Counsel for the Defendants also sought to show that the Plaintiffs did not suffer any losses because for eight years from 1979, 1983, 1985, 1986, 1987, 1990 and 1991, the 2nd Plaintiff suffered a loss and the profits for years 1980, 1981, 1982, 1989, 1992 and 1993 were marginal. Whether there was profits or losses, the fact remained that after the termination, the Plaintiff had no new business but they had already incurred expenses in keeping stocks as well as overhead charges.

PW5 on the other hand testify that as at 31.1.1995, the 2nd Plaintiff has lost a sum of RM9,532,662.00 being its actual amount invested in the PABX venture and a further sum of RM3,350,829.00 being the value of the stock in hand which the Defendants refused to repurchase after the termination. PW5 is not able to produce evidence to show that an offer was made by the Plaintiff to sell the stock to the Defendants and the same was rejected by the Defendant.

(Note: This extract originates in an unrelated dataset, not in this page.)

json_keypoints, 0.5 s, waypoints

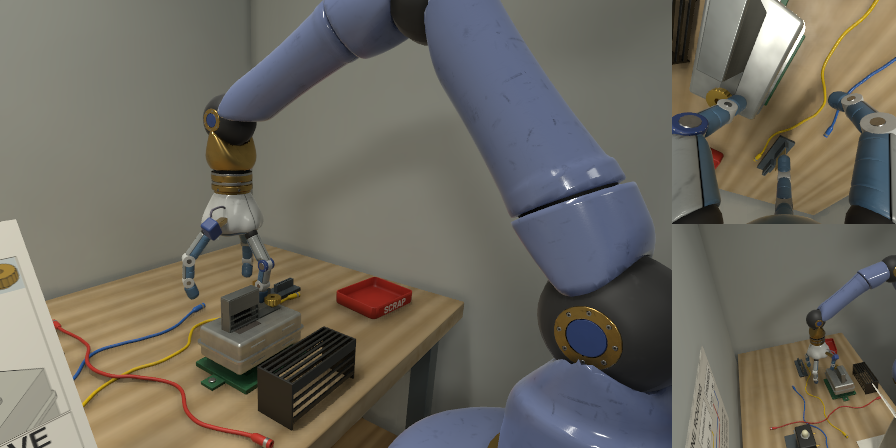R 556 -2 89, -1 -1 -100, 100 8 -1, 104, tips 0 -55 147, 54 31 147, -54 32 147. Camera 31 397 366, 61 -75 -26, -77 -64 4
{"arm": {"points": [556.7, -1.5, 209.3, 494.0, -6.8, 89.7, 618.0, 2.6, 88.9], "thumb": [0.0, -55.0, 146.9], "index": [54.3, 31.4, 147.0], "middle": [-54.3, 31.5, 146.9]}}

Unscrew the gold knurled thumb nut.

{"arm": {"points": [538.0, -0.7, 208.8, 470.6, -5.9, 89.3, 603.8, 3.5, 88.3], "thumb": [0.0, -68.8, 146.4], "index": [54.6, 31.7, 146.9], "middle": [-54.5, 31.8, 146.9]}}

To counter the accuracy of the audited accounts, the Defendants, through their solicitors has approached Messrs BDO Binder to review the audited accounts of the Plaintiff for the financial years ended 31.12.1979 to 31.1.1995. The instruction was given to BDO Binder vide a letter dated 18.4.2005. This task was carried out by DW1, a qualified accountant. DW1 has prepared a report dated 15.7.2005, marked WSDW1. What is important to note is this report was never produced and shown to PW4 and PW5 during the Plaintiffs’ case. This report was only introduced during the Defendants’ case. It therefore deprived the Plaintiffs’ chances to question the accuracy of the content of the report. Obviously the report prepared by DW1 is negative in every aspect of the Plaintiffs claim. Commenting on the amount claimed by the Plaintiffs’ under paragraph 13 of the statement of claim, DW1 keep on repeating that they are unable to verify the amount claimed from the audited account.

Having perused exhibit WSDW1 and compared it with the audited account submitted by the Plaintiffs, I have no hesitation to say that the audited account by Arthur Andersen is more reliable and accurate for the following reasons:-

1. Arthur Andersen is an established and reputable public accountants.

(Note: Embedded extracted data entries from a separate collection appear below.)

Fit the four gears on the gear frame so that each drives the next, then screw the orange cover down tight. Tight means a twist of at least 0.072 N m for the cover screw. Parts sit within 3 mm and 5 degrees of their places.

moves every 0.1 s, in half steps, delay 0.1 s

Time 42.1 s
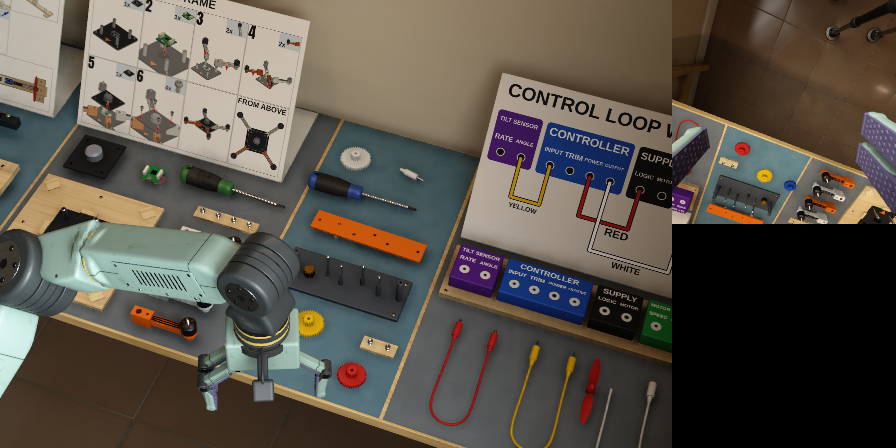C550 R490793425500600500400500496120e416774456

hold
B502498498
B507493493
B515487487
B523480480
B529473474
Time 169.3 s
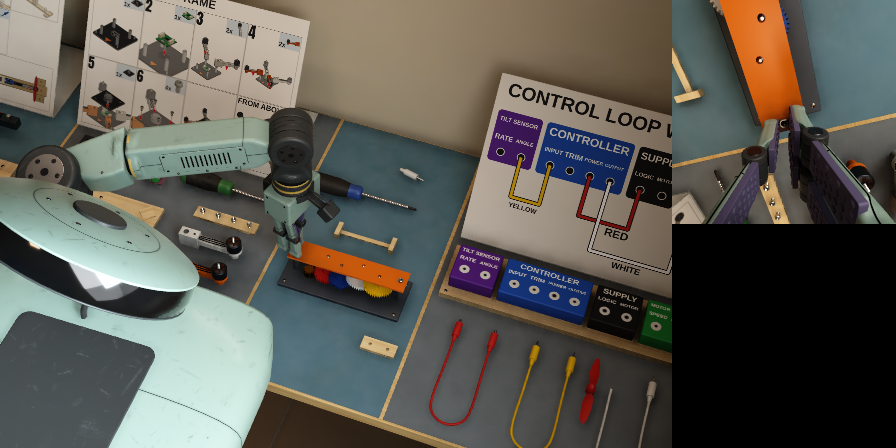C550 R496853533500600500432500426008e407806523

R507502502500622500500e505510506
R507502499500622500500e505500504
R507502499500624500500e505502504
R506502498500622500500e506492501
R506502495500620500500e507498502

2. Their examination was made in accordance with approved auditing standards.

3. It is the opinion of the public accountants that:-

(i) The accounts are properly drawn up in accordance with the provisions of the Companies Act, 1965 and give a true and fair view of the state of affairs of the Company as at 31.1.1995; and

(ii) The accounting and other records and the registers required by the Act to be kept by the Company have been properly kept in accordance with the provision of the Act.

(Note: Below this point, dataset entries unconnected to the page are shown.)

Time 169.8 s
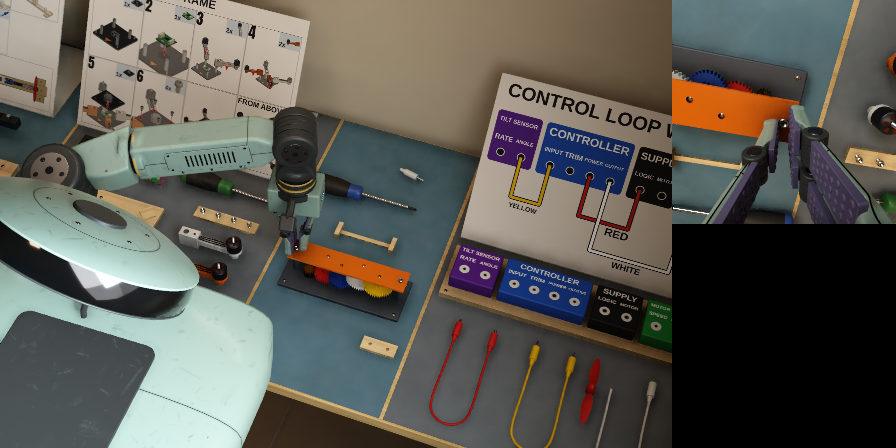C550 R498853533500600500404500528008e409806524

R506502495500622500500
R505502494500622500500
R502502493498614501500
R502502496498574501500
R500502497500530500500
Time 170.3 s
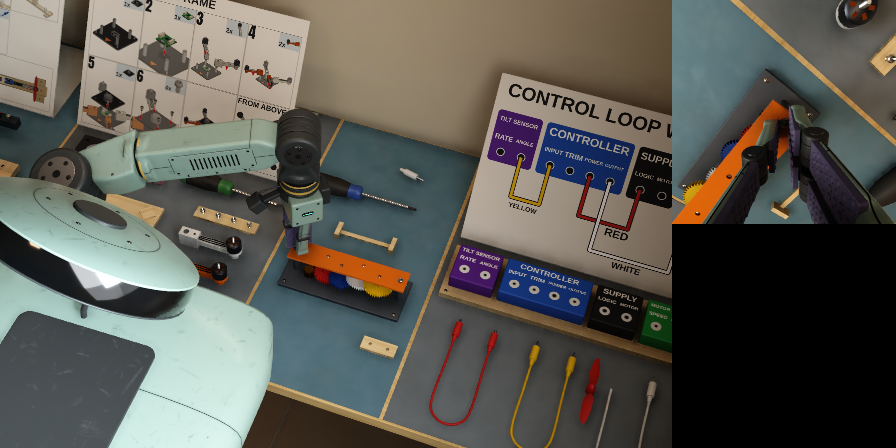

Based on the reasons above, I therefore reject DW1s’ evidence and the report prepared by him. With the rejection, this court is left with no option but to accept the evidence adduced by PW4 and PW5. Their evidence have proved that the Plaintiffs did suffer losses in terms of the amount invested in the venture, the stock in hand and the various expenses incurred to keep the venture going but with no new business. As for the quantum of losses suffered, I accept their evidence based on the audited account. The figures in the audited account reflect the true state of affairs in the Plaintiffs’ company.

To conclude, on the balance of probability, I found that the Plaintiffs have succeeded in proving their claim. I, therefore allowed the Plaintiffs claim as prayed for in prayer 13.2 (a), (d) and (e) of the statement of claim. Interest at the rate of 8% per annum from the date of filing of the writ till satisfaction and cost of this action.